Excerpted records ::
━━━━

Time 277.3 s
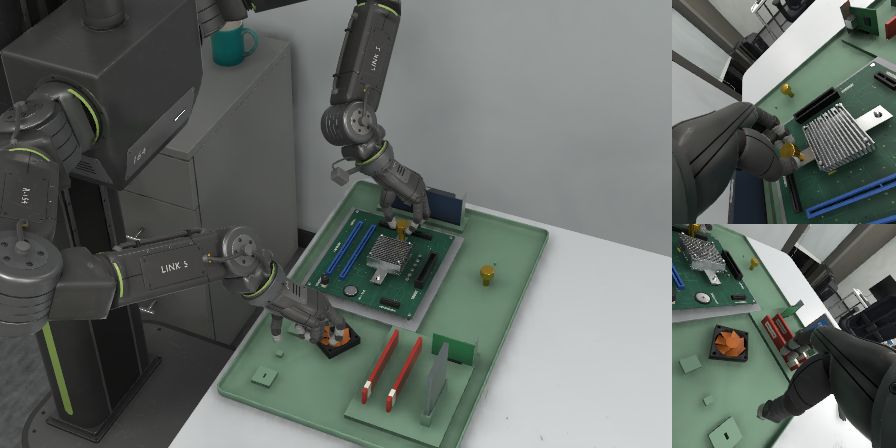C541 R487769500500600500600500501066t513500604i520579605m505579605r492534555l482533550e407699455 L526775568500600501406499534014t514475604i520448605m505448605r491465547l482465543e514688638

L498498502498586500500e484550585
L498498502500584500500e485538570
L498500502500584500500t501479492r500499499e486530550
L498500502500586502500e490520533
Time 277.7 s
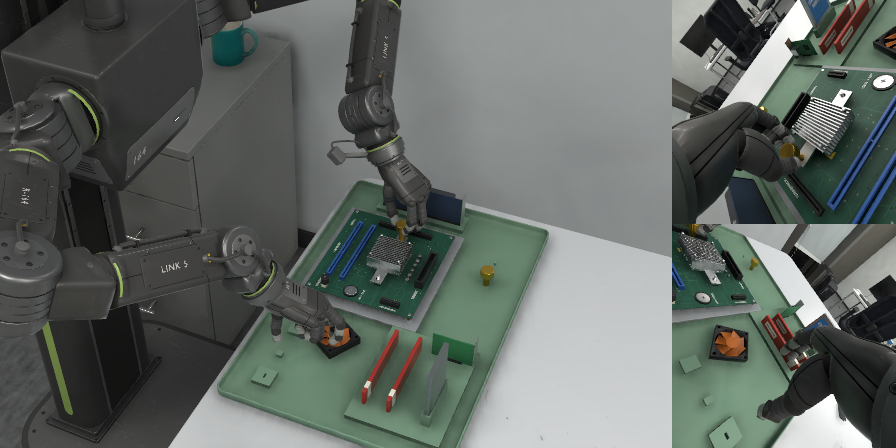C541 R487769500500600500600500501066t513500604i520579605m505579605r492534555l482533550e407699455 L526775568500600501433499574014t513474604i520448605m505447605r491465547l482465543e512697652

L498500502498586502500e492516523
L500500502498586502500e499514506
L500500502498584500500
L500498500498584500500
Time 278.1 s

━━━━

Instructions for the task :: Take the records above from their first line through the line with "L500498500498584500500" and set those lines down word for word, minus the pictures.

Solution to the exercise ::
Time 277.3 s
C541 R487769500500600500600500501066t513500604i520579605m505579605r492534555l482533550e407699455 L526775568500600501406499534014t514475604i520448605m505448605r491465547l482465543e514688638

L498498502498586500500e484550585
L498498502500584500500e485538570
L498500502500584500500t501479492r500499499e486530550
L498500502500586502500e490520533
Time 277.7 s
C541 R487769500500600500600500501066t513500604i520579605m505579605r492534555l482533550e407699455 L526775568500600501433499574014t513474604i520448605m505447605r491465547l482465543e512697652

L498500502498586502500e492516523
L500500502498586502500e499514506
L500500502498584500500
L500498500498584500500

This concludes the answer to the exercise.